Quantifying and mapping ecosystem services (ES) that reach beneficiaries provide a key to distinguishing between the potential for benefit provision and the benefits actually accrued by society. Such a spatially explicit information framework can improve the accuracy of ES valuation and expand the value of ES assessments to decision makers. Beneficiary-based maps of ES provision are crucial in resource management scenarios for influencing management decisions that appropriately address distributional equities among ‘‘winners’’ and ‘‘losers’’. Modeling approaches that map and quantify service-specific sources (ecosystem capacity to provide a service), sinks (biophysical or anthropogenic features that deplete or alter service flows), beneficiaries (user locations and level of demand), and spatial flows only can provide a more complete understanding of ecosystem services leading to decision making at different scales. Researchers have long recognized that the ecosystems that provide benefits to people and the beneficiaries of these services are not always located in the same region. ARIES (Artificial Intelligence for Ecosystem Services) is the first modeling tool that explicitly accounts for this spatial disconnect. ARIES accomplishes this by first using deterministic or probabilistic models to map provision, use, and sinks of ecosystem services. It then uses agent based models to move a carrier for each service across the landscape according to service specific flow paths. While most ecosystem services mapping tools and projects have simply mapped the potential provision of ecosystem services in the past, ARIES maps actual provision, use, and flows of services by accounting for flow paths and rival use or “sink” regions that deplete or transform the carrier of a service as it moves across the landscape.

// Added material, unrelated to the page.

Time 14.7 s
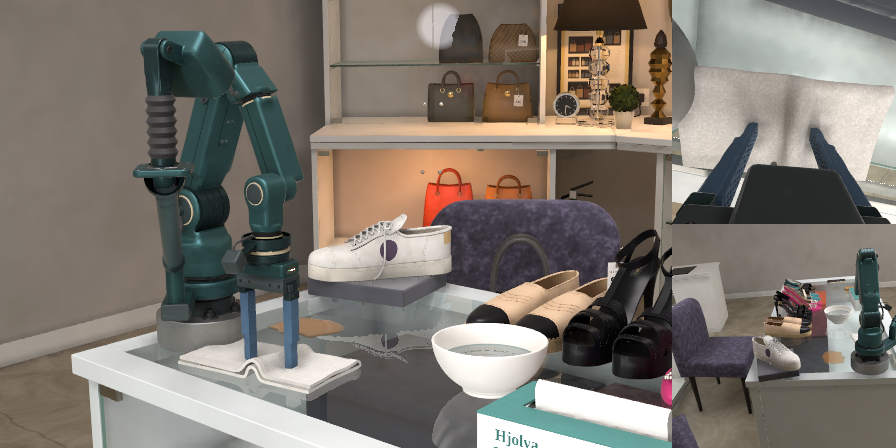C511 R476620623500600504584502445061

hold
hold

At ICIMOD, under transboundary landscapes regional program various initiatives are working on assessment and quantification of ecosystem services, thus it will be crucial to monitor the status of these services under changing climatic and anthropogenic scenarios. For example, a framework on assessment and valuation of non-monitory cultural ecosystem services is already been prepared for Kailash Sacred Landscape, which defines methods and formats for collection of data on cultural services. Geospatial Solutions theme and KSLCDI are currently utilizing ARIES modelling platform to assess the sacredness potential of the Kailash landscape based on the data on cultural sites from India, China, and Nepal, which could prove to be an important input while nominating the landscape as an UNESCO world heritage site. Similarly, quantification and assessment based on the geospatial framework in ARIES could help in understanding the current source-sink-beneficiaries scenario in other ecosystem services from other transboundary landscapes as well.
In this regard, we are organizing a regional workshop at ICIMOD, Kathmandu during 8 to 10 November 2016 for professionals in-house as well as from partner organizations to participate, learn, and implement the ARIES platform in assessment and quantification of ecosystem services. The objective of the workshop is to bring professionals working on ecosystem services in different transboundary landscape initiatives and SERVIR HKH in different RMCs to get their inputs on assessments of ecosystem services that are currently being performed using ARIES platform at ICIMOD, to build their capacity on using ARIES platform for assessment of ecosystem services in their country, and to discuss the strategies for mainstreaming the framework for assessment and valuation of ecosystem services for upscaling to HKH level.